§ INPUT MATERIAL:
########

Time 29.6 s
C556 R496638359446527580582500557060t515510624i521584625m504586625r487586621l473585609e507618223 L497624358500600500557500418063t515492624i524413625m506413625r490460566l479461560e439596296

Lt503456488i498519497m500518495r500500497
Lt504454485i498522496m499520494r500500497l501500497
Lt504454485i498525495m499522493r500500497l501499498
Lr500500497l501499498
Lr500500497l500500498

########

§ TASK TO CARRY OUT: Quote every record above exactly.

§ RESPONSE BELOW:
Time 29.6 s
C556 R496638359446527580582500557060t515510624i521584625m504586625r487586621l473585609e507618223 L497624358500600500557500418063t515492624i524413625m506413625r490460566l479461560e439596296

Lt503456488i498519497m500518495r500500497
Lt504454485i498522496m499520494r500500497l501500497
Lt504454485i498525495m499522493r500500497l501499498
Lr500500497l501499498
Lr500500497l500500498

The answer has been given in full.